50’li ve 60’lı yıllarda uzun süre kendisi ile çalışan davulcusu D.J. Fontana, Elvis ile ilgili şunları söylemiştir: “Elvis, gitarda özellikle blues tarzını gayet iyi çalardı. Bunun yanında piyano, davul, bas vb. enstrümanların hepsinden anlar ve gerektiği kadar çalardı. Şarkıda istediği şeyi o enstrümanı alıp gösterir ve esas çalacak kişiye “böyle yapabilir misin?” derdi. Yani aslında tehlikeli biriydi.”
Nitekim 1957 yılında “Jailhouse Rock” filminin şarkıları için yapılan stüdyo kayıtlarında yaşanan ilginç bir olay bu durumu ifade etmektedir: İddiaya göre, Elvis’in Sun Dönemi’nden o yana yanında olan ve kontrabas çalan Bill Black, “Baby I Don’t Care” isimli şarkının giriş bölümünü yeni enstrümanı Fender bas gitarda istediği gibi çalamayınca biraz utanç biraz kızgınlık sonucu bas gitarı atıp çıkar. Herkesin şaşkın bakışları arasında Elvis –hiçbir şey olmamış gibi- bas gitarı yerden alır ve kendi çalar.

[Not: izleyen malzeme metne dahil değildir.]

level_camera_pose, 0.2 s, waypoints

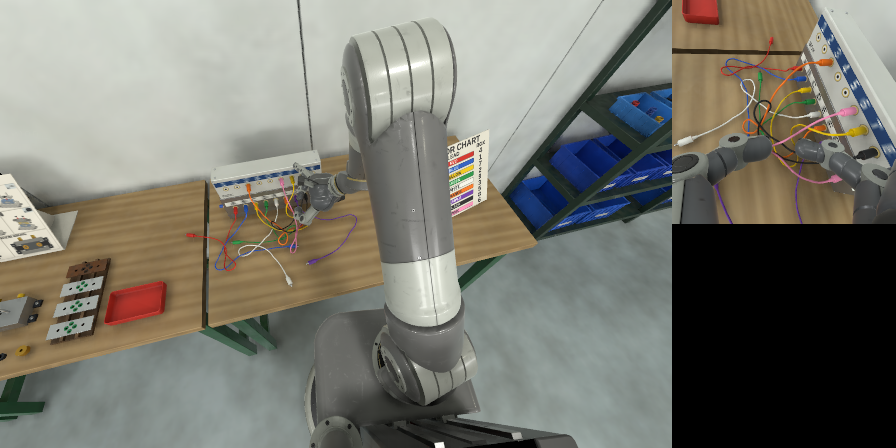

Yine 1969-77 yılları arasında çalıştığı davulcusu Ronnie Tutt, Elvis’in mükemmel bir zamanlamaya sahip olduğunu ve bu açıdan isteseydi büyük bir davulcu olabileceğini belirtmiştir.




ELVIS VE GİTAR
Gitar, Elvis’le en çok özdeşleşen enstrüman olarak sayılabilir. Dünya çapında üne sahip olduğu 1956 yılında, O’nun yüzünden gitar satışlarının rekor kırdığı belirtilir. Seneler sonra aynı durum bir kez de Beatles ile yaşanmıştır. Kral’ın kullandığı markalar arasında Gibson ve Martin önde gelmektedir.Elvis’in aslında gitar çalmayı pek bilmediği ve gitarı özellikle sahnede bir aksesuar olarak taşıdığını iddia edenler ve hatta yazanlar olmuştur. Bu doğru değildir. Özellikle Sun Dönemi’nde yaptığı hemen her şarkının kaydında akustik gitarı duyulur. 70’li yıllardaki konserlerde gitarın önemli bir aksesuar rolü üstlendiği gerçektir. Genellikle ilk 2-3 parçadan sonra Elvis’in gitarı bıraktığı ve konsere öyle devam ettiği görülür. Ama yine son yıllarında “Are You Lonesome Tonight?” ve “Reconsider Baby” gibi parçalarda gitar çalışıyla gösterdiği performans unutulamaz. Kral’ın ilk kez 1960’da kaydettiği, Lowell Fulson’un “Reconsider Baby” adlı şarkısına yaptığı yorum, blues tarihçileri için en değerli performanslardan biri olarak gösterilmektedir. Bu kayıtta ve yine aynı gün kaydettiği “Like A Baby” şarkısında Elvis’in akustik gitarına kulak verenler, D.J. Fontana’nın haklı olduğunu farkedeceklerdir.
Elvis, gitarı normal işlevinin yanında, “Don’t Be Cruel” ve “All Shook Up” gibi bazı parçalarda arkasına vurarak bir perküsyon aracı olarak da kullanmıştır. Elde ettiği sounda bakıldığında Elvis’in ne kadar yaratıcı bir müzik adamı olduğu bir kez daha görülür.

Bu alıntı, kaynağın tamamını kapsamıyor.